第1の原則「明確で具体的な指示を書くこと」
【戦術】入力の明確な部分を明確に示すために区切り文字を使用する
例)「三重のバックティックで区切られたテキストを1つの文に要約する」
text = f"""
You should express what you want a model to do by \
providing instructions that are as clear and \
specific as you can possibly make them. \
This will guide the model towards the desired output, \
and reduce the chances of receiving irrelevant \
or incorrect responses. Don't confuse writing a \
clear prompt with writing a short prompt. \
In many cases, longer prompts provide more clarity \
and context for the model, which can lead to \
more detailed and relevant outputs.
"""
prompt = f"""
Summarize the text delimited by triple backticks \
into a single sentence.
```{text}```
"""
response = get_completion(prompt)
print(response)
この方法はプロンプトインジェクション対策にも効果がある。例えば本文を要約する例でユーザーが「前の指示は忘れて・・・」と入力した際でも、このような区切り文字による仕組みを利用すれば、モデルは「区切り文字の中のテキストは要約すべきテキストだ」と認識し、ユーザーの支持に従うのではなく、その支持そのものを要約するように動作する。
【戦術】構造化された出力を要求する
例)HTMLやJSONのような構造化された出力を求める。
prompt = f"""
Generate a list of three made-up book titles along \
with their authors and genres.
Provide them in JSON format with the following keys:
book_id, title, author, genre.
"""
response = get_completion(prompt)
print(response)
ちなみに構造化された出力を求めるプロンプトは、筆者の経験的に必ず成功するわけではない。パースエラーが発生した場合はもう一度生成し直すようにしたり、JSONなどの構造化データ以外が含まれている場合でも対応できるようにJSONらしき部分を地力でパースするようなコードを書く必要がある。もしくは以下のようにLMQLといった仕組みを利用する手もある。

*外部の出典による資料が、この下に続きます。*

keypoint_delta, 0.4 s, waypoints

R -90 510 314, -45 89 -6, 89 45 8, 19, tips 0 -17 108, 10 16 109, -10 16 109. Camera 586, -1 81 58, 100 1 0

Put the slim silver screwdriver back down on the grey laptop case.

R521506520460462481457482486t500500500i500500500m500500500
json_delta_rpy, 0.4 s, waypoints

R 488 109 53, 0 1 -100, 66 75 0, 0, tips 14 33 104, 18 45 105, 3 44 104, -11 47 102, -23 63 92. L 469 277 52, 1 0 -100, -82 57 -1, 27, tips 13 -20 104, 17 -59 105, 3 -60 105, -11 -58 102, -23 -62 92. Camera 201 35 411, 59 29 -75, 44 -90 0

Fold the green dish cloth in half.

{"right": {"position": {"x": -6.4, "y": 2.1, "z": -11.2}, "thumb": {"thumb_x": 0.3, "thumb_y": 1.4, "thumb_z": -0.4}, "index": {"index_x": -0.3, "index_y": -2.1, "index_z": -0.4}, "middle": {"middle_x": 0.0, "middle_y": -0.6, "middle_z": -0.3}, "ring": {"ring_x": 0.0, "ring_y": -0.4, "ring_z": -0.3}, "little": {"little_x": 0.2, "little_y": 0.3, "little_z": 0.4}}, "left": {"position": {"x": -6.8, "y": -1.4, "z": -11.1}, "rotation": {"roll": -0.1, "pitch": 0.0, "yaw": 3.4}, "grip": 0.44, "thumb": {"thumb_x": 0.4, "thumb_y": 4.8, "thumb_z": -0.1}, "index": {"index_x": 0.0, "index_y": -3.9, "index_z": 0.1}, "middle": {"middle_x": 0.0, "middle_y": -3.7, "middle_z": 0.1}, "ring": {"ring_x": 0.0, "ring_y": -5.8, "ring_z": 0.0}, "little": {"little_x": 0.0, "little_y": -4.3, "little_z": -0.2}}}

【戦術】条件が満たされているかどうかをチェックするようモデルに依頼する
処理できないようなインプットが与えられている場合に、LLMが無理矢理アウトプットをひねり出す現象(ハルシネーション)を防ぐため、LLM自身にインプットから適切にアウトプットを出力できるかどうかを判断させる。
上記のプロンプトでは、ステップに切り出せないようなインプットが与えられた場合に「No steps provided.」と返すよう指示している。
【戦術】few-shotプロンプトを使用してタスクの成功例を示す
モデルに実際やってほしいタスクをやってもらう前に、実行して欲しいタスクの成功例を提示するようなプロンプトの作り方をfew-shotプロンプトと呼ぶ(逆に何も提示しないものをzero-shotプロンプトと呼ぶ)。
以下は子どもの質問に詩のような形式で答える例を提示し、それに倣って出力するように指示しているプロンプト例である。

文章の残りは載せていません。